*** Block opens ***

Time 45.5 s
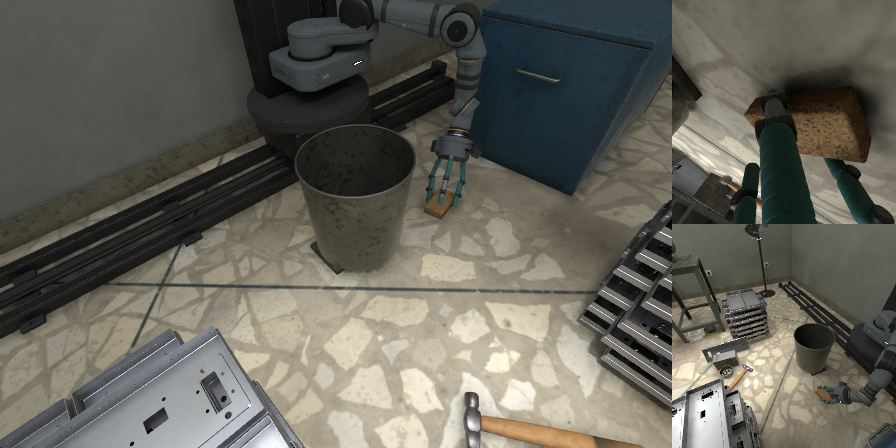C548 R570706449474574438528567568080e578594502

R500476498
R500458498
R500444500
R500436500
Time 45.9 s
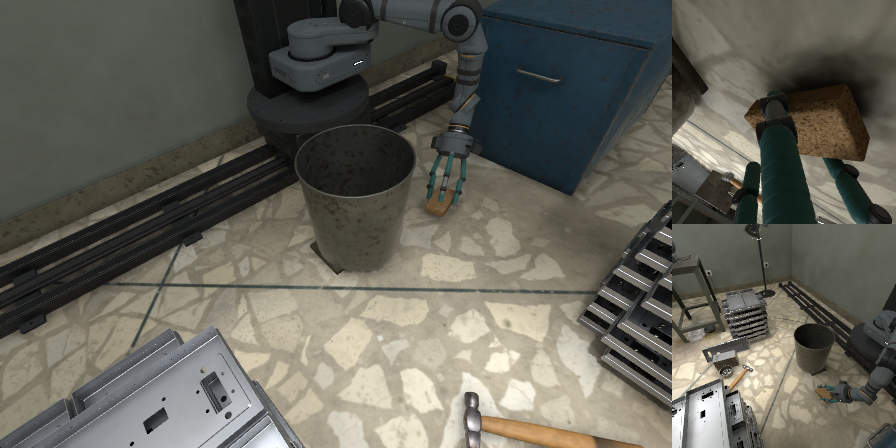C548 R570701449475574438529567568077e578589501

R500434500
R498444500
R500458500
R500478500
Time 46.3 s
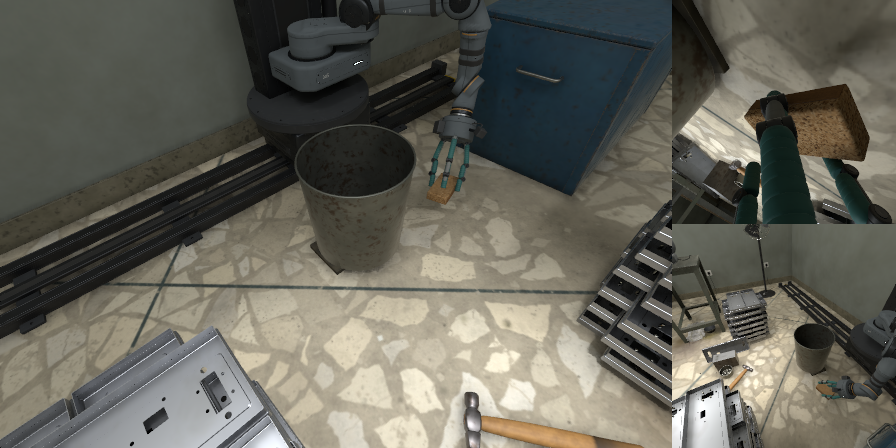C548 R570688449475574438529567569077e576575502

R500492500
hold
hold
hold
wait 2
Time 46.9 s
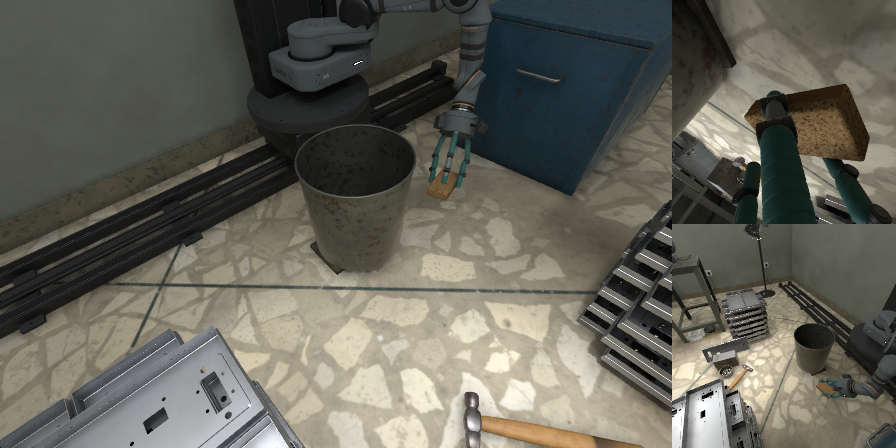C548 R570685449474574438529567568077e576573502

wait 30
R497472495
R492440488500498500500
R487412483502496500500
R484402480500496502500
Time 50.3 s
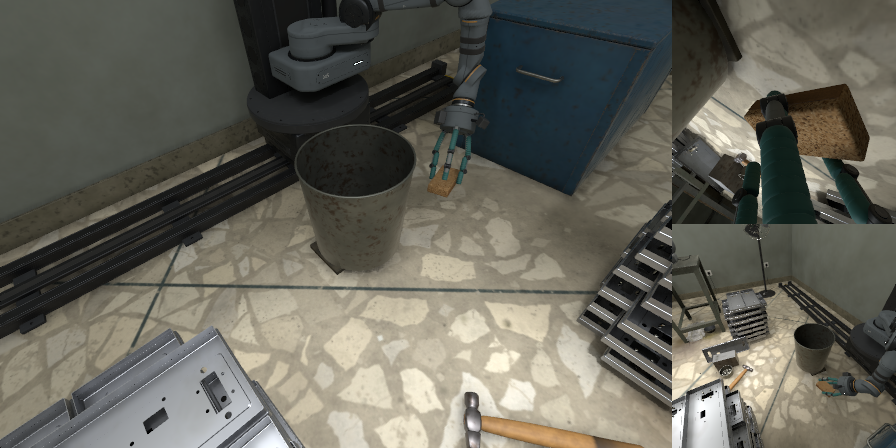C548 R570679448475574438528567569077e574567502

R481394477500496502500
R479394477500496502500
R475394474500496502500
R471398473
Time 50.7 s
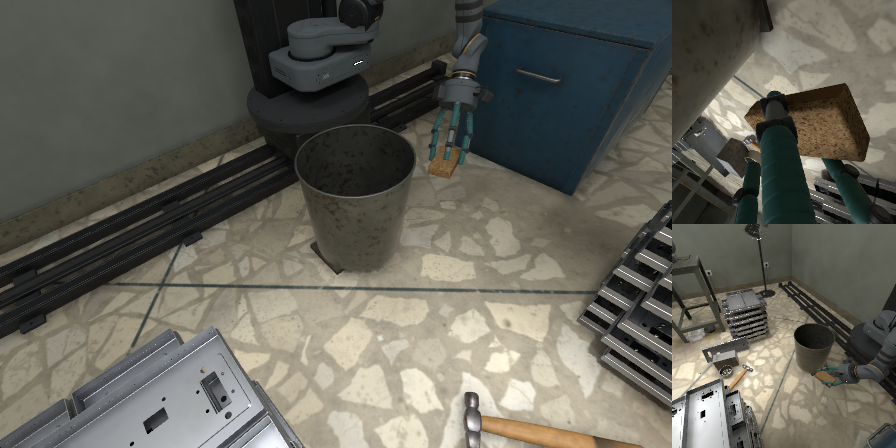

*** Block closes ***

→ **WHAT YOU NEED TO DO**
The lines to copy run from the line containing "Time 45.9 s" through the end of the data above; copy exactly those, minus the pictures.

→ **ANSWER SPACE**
Time 45.9 s
C548 R570701449475574438529567568077e578589501

R500434500
R498444500
R500458500
R500478500
Time 46.3 s
C548 R570688449475574438529567569077e576575502

R500492500
hold
hold
hold
wait 2
Time 46.9 s
C548 R570685449474574438529567568077e576573502

wait 30
R497472495
R492440488500498500500
R487412483502496500500
R484402480500496502500
Time 50.3 s
C548 R570679448475574438528567569077e574567502

R481394477500496502500
R479394477500496502500
R475394474500496502500
R471398473
Time 50.7 s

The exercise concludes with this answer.